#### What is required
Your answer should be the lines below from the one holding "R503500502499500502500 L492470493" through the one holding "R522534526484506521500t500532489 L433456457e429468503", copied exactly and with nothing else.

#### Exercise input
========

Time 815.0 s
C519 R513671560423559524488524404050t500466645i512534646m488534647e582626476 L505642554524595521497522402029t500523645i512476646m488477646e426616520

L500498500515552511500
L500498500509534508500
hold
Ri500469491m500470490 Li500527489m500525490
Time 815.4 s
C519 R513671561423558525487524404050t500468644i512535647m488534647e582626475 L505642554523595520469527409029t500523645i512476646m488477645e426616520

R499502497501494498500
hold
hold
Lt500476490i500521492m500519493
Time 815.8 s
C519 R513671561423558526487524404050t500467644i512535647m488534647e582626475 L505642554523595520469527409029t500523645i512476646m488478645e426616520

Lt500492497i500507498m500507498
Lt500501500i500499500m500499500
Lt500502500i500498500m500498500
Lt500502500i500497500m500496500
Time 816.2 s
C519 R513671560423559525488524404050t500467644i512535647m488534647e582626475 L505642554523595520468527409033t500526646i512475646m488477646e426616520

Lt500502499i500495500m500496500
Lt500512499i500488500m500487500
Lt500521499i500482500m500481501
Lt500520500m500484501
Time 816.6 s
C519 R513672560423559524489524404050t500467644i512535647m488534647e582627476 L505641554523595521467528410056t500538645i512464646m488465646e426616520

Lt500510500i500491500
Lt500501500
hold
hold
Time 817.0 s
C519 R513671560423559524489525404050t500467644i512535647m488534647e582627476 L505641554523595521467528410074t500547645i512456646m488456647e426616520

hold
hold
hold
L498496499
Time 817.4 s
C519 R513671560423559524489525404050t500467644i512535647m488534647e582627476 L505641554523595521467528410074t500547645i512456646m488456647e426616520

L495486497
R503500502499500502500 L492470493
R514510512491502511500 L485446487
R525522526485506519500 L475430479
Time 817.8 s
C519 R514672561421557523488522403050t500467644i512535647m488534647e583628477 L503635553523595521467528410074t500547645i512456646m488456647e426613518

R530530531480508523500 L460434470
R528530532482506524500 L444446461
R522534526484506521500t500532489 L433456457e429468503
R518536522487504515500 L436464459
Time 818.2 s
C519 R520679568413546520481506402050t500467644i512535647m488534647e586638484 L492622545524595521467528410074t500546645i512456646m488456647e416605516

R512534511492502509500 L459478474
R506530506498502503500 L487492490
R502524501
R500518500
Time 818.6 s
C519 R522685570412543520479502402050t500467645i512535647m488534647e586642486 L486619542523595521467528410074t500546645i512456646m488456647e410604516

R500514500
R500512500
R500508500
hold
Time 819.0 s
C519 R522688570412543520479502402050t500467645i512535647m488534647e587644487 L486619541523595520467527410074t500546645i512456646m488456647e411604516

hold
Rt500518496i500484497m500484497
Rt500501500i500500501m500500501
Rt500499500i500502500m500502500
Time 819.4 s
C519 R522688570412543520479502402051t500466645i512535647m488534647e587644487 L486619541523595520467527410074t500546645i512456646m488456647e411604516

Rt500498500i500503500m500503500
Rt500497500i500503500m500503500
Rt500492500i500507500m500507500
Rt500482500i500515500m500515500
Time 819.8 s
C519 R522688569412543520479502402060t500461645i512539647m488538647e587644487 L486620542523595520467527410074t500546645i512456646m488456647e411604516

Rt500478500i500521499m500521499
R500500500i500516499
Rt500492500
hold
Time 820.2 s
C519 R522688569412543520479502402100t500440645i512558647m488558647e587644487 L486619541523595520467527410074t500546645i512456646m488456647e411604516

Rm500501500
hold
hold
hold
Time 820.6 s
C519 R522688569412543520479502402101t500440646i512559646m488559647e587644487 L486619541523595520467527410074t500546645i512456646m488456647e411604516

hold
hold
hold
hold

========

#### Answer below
R503500502499500502500 L492470493
R514510512491502511500 L485446487
R525522526485506519500 L475430479
Time 817.8 s
C519 R514672561421557523488522403050t500467644i512535647m488534647e583628477 L503635553523595521467528410074t500547645i512456646m488456647e426613518

R530530531480508523500 L460434470
R528530532482506524500 L444446461
R522534526484506521500t500532489 L433456457e429468503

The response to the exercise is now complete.